Никогда раньше не задумывался, насколько дневной свет может быть серым. Начавшиеся ещё с самого утра сумерки проникают в комнату через окна, подавляя своей тяжестью и безысходностью. Тем не менее, день ещё в самом разгаре, и я даже уже успел сделать какие-то из неотложных дел. Наверно, они были действительно очень важными, но сейчас всё это уже далеко от меня, словно в прошлом веке. Я даже успел перекусить какой-то готовой едой – жалкой пародией на обед. И сейчас, в этой медленно окутывающей всё пространство послеобеденной серости, от которой меня всегда так сильно клонило в сон, я всё более отчётливо ощущаю, что со мной что-то не так. Мне совсем не хочется спать, напротив – я ощущаю какое-то неясное внутреннее напряжение, хорошо знакомое по давним бессонным ночам. И я даже догадываюсь о его причине, но пока стараюсь не думать о ней с наивной надеждой неизлечимого пациента – а вдруг ещё всё пройдёт само?..

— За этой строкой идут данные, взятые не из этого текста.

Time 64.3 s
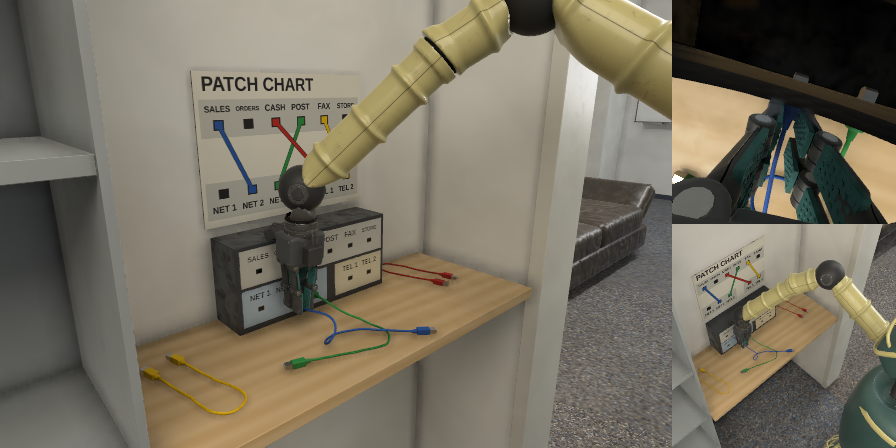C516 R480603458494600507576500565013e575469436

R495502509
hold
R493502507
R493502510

Пытаясь совладать с переплетающимися внутри меня мыслями, я стою в середине комнаты, рассеянно обводя её взглядом. Сейчас и не скажешь, что когда-то я обожал безупречный порядок – часть цветочных горшков на подоконнике осиротела, не выдержав хронической жажды, книжки давно покинули положенные места и, полураскрытые, встречаются повсюду, включая пол и диван... а на краю стола, заваленного начатыми, но так и не доделанными мною вещицами, отчётливо заметен слой пыли. Просто в какой-то момент всё это потеряло для меня смысл. Нет, однажды я обязательно вернусь к прежней жизни. Наверняка так и будет. Нужно только ещё немножко переболеть…
Я чувствую себя актёром на сцене, окружённой множеством зрителей – всеми этими предметами, которые безмолвно наблюдают за каждым моим движением. Явно все они чего-то от меня ждут, какой-то реплики, какого-то действия – не зря же сейчас мой торжественный выход. А я стою во всепроникающих лучах серого оконного света и мучительно пытаюсь вспомнить сюжет своей ненаписанной пьесы... И вдруг где-то на «галёрке» я замечаю этого одинокого зрителя, который полностью поглощает моё внимание.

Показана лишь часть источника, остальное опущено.